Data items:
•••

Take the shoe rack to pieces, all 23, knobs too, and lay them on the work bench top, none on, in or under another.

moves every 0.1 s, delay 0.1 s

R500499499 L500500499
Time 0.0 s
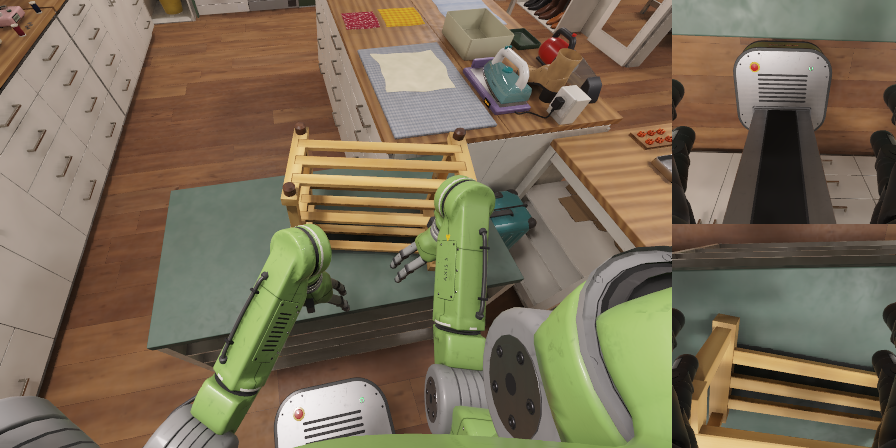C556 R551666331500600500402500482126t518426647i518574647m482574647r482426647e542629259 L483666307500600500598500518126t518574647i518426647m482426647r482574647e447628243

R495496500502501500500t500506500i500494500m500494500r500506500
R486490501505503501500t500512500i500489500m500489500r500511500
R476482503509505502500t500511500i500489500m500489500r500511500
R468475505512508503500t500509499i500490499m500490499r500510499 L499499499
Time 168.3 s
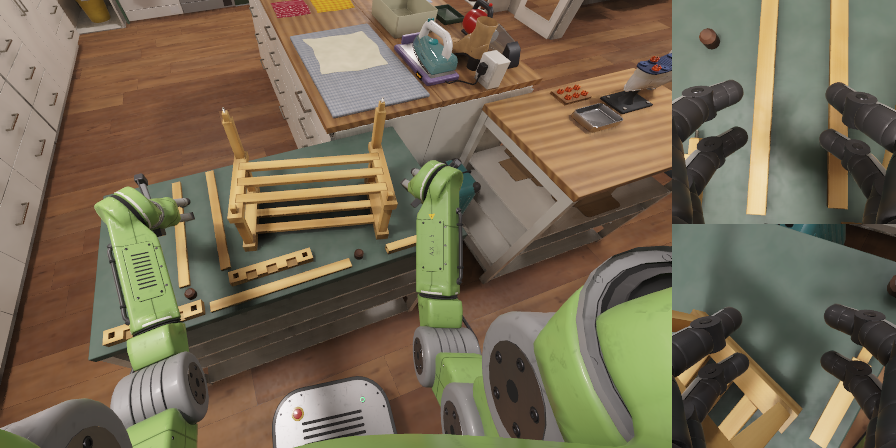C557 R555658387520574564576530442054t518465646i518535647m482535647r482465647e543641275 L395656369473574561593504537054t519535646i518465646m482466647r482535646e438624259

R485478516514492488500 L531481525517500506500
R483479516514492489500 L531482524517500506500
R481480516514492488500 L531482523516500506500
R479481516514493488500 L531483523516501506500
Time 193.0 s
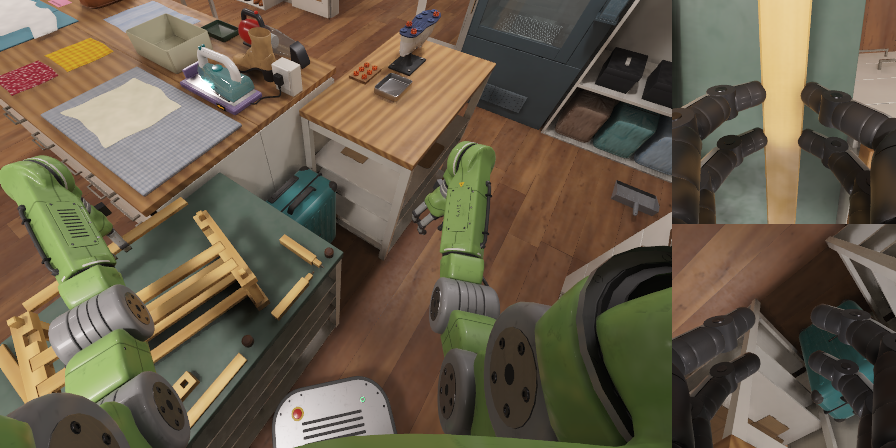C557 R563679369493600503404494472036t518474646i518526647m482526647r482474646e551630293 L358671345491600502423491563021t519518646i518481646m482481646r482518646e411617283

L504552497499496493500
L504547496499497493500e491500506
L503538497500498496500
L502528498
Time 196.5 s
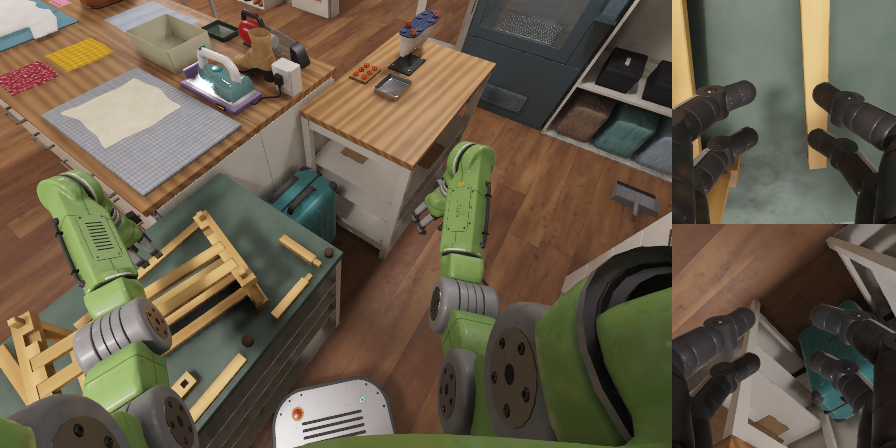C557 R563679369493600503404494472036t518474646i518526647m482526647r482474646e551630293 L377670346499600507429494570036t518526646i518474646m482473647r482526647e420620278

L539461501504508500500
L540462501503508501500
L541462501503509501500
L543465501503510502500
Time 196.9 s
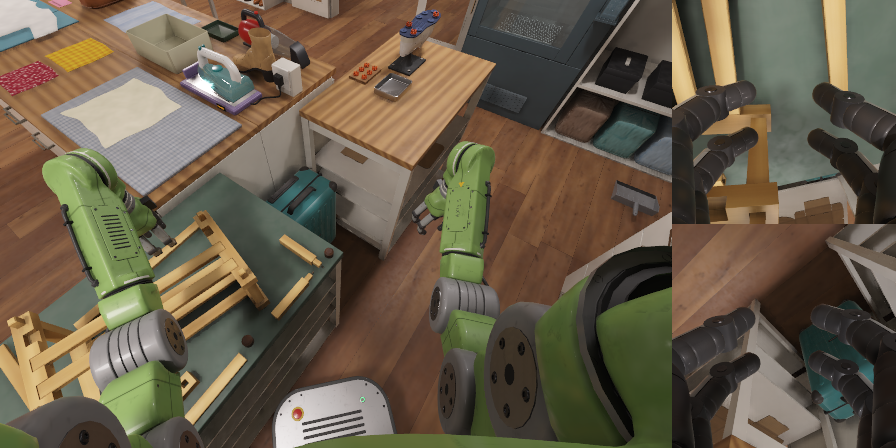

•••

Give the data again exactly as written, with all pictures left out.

Take the shoe rack to pieces, all 23, knobs too, and lay them on the work bench top, none on, in or under another.

moves every 0.1 s, delay 0.1 s

R500499499 L500500499
Time 0.0 s
C556 R551666331500600500402500482126t518426647i518574647m482574647r482426647e542629259 L483666307500600500598500518126t518574647i518426647m482426647r482574647e447628243

R495496500502501500500t500506500i500494500m500494500r500506500
R486490501505503501500t500512500i500489500m500489500r500511500
R476482503509505502500t500511500i500489500m500489500r500511500
R468475505512508503500t500509499i500490499m500490499r500510499 L499499499
Time 168.3 s
C557 R555658387520574564576530442054t518465646i518535647m482535647r482465647e543641275 L395656369473574561593504537054t519535646i518465646m482466647r482535646e438624259

R485478516514492488500 L531481525517500506500
R483479516514492489500 L531482524517500506500
R481480516514492488500 L531482523516500506500
R479481516514493488500 L531483523516501506500
Time 193.0 s
C557 R563679369493600503404494472036t518474646i518526647m482526647r482474646e551630293 L358671345491600502423491563021t519518646i518481646m482481646r482518646e411617283

L504552497499496493500
L504547496499497493500e491500506
L503538497500498496500
L502528498
Time 196.5 s
C557 R563679369493600503404494472036t518474646i518526647m482526647r482474646e551630293 L377670346499600507429494570036t518526646i518474646m482473647r482526647e420620278

L539461501504508500500
L540462501503508501500
L541462501503509501500
L543465501503510502500
Time 196.9 s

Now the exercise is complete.